Выбрать главу

— Так, иди не упирайся!

И мы пошли с ней мимо всех этих стонущих детей, мимо тазов, полных кровавых сосисок, мимо застеленных рыжей клеенкой столиков, с которых стекали какие-то темно-красные сопли, и пришли в самый дальний угол, где стояло пустое черное кресло со страшными желтыми ремнями.

Меня усадили в это кресло, туго привязали руки ремнями и вставили что-то в рот, отчего он перестал закрываться. А когда включили яркий свет, то напротив села незнакомая тетя врач в очках. У нее тоже была повязка на лице, поэтому я видел только ее очки и руки в перчатках, и когда она поднесла руки прямо к моим глазам, я вдруг увидел, что у нее не хватает одного пальца. Она взяла шприц с огромной иголкой и этим шприцом и этой страшной рукой без пальца полезла мне в рот. И стала делать мне так больно, что нельзя было терпеть, а кричать я не мог и поэтому застонал точно так же, как и другие дети.

— Лампу поправьте, ни черта не видно! — очень зло сказала тетя врач. — Да еще и шприц течет, не могли нормальный дать?

Она наконец вытащила этот свой шприц и скомандовала кому-то:

— Голову держите ему!

Потом она взяла в руку какую-то железку, придвинулась так близко, что я увидел свое отражение в круглом зеркале с дырочкой у нее на голове, и тут у меня в горле что-то захрустело, порвалось, забулькало, и я рванулся, забился, изо всех сил пытаясь вырваться из этих ремней, из этих сильных рук, державших меня.

Не хочу, не хочу вашего мороженого, не хочу ваш юг, я никогда больше не буду болеть, только отпустите, отпустите, не мучайте меня больше!!!

Я лежал на кровати, а рядом, на соседней, лежала девочка. Она была большая, даже больше тех девочек, которые обо мне заботились. Ее кровать была так близко, что, если протянуть руку, можно было дотронуться. Девочка лежала на спине, смотрела в потолок, а во рту у нее были ножницы. А может, даже и не ножницы, а та страшная штука, которая наполовину ножницы, наполовину щипцы. И эти ножницы были привязаны бинтом, намотанным вокруг ее головы.

Девочка лежала и пела. Я сначала никак не мог поверить, что она поет, и, хоть мне и запретили разговаривать, я шепотом спросил:

— Ты плачешь?

Она помотала головой и произнесла:

— А-а!

Ножницы мешали ей говорить. Я опять спросил:

— А что ты делаешь?

— А-па-у! — ответила девочка и скосила глаза на меня: — Па-у!

— Поешь? — удивился я.

Девочка кивнула и прикрыла глаза.

— И тебе что, — никак не мог поверить я, — совсем не больно?

— А-а! — помотала она головой и опять запела.

Так мы лежали долго, она пела, а я на нее смотрел. Потом пришли две няни, с такой кроватью на колесах, и сказали:

— Ну что, Зоя Космодемьянская, поехали!

И увезли ее куда-то.

А еще через два дня, сразу после завтрака, няня принесла мою одежду и приказала собираться.

Когда я переоделся, одна из тех девочек, которые обо мне заботились, протянула очень красивый цветок:

— Вот, держи! Это анютины глазки, я их для тебя специально на клумбе сорвала, отдай маме своей! Только скажи, чтобы она их в воду поставила, а то завянут. Мы же тебе говорили, что мама за тобой придет, а ты не верил.
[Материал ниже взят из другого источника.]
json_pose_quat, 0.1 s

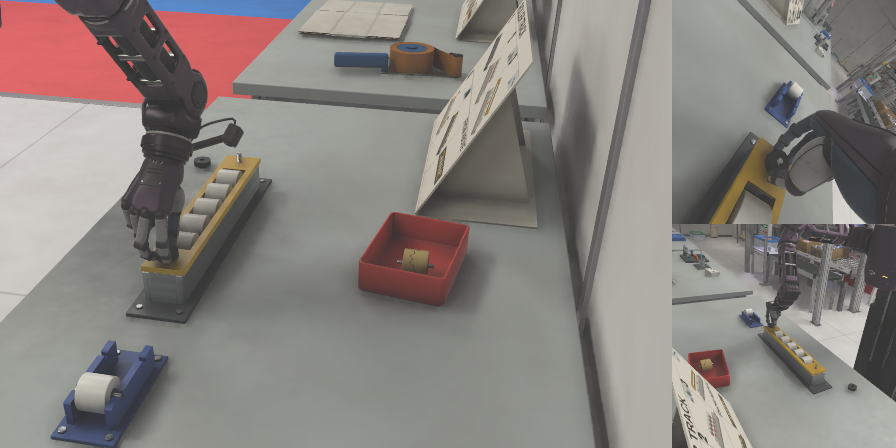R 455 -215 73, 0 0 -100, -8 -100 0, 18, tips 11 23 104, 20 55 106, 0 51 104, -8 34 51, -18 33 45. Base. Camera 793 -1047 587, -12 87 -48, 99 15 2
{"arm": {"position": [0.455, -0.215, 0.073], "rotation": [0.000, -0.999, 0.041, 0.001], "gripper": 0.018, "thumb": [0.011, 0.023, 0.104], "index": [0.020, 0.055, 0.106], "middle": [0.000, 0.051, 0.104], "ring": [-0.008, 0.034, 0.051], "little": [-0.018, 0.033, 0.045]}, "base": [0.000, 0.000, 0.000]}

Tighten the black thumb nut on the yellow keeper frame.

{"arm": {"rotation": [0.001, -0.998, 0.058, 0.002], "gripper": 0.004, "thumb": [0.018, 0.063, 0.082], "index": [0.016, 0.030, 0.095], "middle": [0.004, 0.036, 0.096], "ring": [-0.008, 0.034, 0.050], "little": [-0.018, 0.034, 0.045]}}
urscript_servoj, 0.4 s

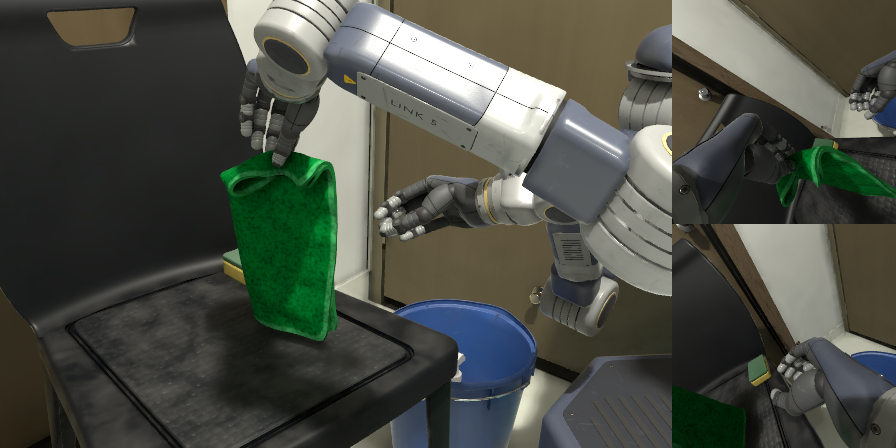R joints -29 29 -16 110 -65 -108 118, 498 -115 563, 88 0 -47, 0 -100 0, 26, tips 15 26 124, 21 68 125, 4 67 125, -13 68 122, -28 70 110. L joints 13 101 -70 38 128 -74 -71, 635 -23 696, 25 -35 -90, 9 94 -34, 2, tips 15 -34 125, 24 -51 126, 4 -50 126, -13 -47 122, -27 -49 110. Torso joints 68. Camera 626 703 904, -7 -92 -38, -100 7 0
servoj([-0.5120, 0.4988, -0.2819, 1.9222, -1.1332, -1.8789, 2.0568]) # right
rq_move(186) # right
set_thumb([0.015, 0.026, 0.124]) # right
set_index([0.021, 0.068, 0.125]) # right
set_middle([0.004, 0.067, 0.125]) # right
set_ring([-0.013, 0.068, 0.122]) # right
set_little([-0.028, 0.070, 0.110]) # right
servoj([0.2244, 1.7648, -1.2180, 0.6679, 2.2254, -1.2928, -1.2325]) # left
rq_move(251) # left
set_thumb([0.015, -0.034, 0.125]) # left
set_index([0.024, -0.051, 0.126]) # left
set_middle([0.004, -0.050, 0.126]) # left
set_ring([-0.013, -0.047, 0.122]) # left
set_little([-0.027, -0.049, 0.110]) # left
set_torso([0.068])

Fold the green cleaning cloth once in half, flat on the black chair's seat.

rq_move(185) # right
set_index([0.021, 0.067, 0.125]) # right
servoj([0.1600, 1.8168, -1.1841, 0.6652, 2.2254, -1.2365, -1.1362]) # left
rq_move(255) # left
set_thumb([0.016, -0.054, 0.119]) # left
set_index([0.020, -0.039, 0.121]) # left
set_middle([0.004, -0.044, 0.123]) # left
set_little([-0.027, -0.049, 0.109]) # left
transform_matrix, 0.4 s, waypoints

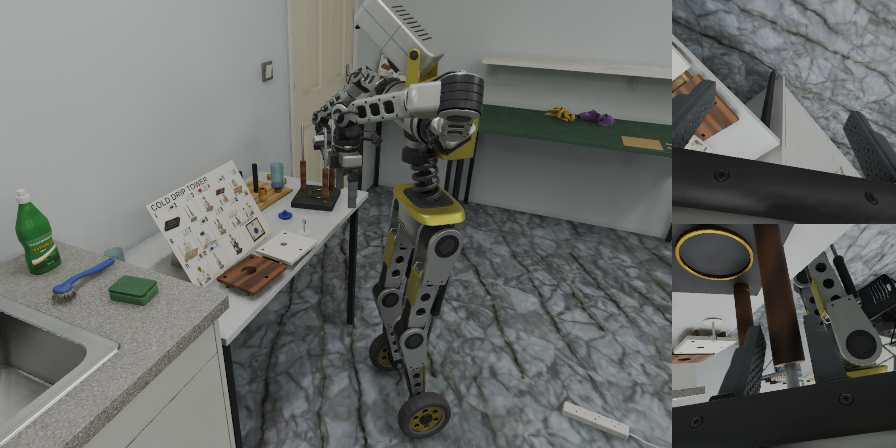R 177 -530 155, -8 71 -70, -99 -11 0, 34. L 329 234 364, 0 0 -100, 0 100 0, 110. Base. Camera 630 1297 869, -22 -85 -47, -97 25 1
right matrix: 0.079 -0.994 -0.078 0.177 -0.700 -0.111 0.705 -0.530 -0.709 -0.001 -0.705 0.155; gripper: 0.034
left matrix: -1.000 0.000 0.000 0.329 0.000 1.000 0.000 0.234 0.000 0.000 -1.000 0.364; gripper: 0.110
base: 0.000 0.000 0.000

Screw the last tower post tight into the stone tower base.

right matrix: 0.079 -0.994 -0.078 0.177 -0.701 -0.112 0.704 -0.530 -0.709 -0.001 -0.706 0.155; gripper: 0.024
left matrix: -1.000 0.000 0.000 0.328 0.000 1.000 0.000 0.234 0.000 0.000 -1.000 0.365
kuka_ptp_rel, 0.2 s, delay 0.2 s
Мама стояла на первом этаже вместе с тетей Юлей, что-то ей говорила и улыбалась. Она увидела меня и крикнула:

— Алеша!

Я подошел к ней, выставив вперед руку с цветком:

— Мама, вот тебе цветочек. Он называется анютины глазки. Девочки сказали, нужно обязательно его поставить в воду, чтобы он не завял.

И отправился к выходу на улицу.

Мы ехали в такси, я смотрел в окно, а мама негромко говорила тете Юле:

— Слушай, ничего не понимаю, думала, Алешка ко мне бросится, а он даже глаз не поднимает. Да и голос какой-то у него чужой, тоненький.

А тетя Юля ей отвечала:

— Танька, так бывает. Бывает, что и взрослые от боли и горя свихиваются. А голос — ему же там, наверное, все раскромсали. Да ты не переживай, пройдет.

А я смотрел в окно и все думал о той девочке с ножницами во рту. Куда ее тогда повезли? Что она сейчас делает?

Дома я немного походил по комнатам, полистал книжки, а потом спросил:

— Мама, где мой петушок на палочке?

И мама сказала:

— Знаешь, на твоего петушка кто-то книгу тяжелую положил и раздавил. Пришлось выбросить, от него ведь только крошки остались.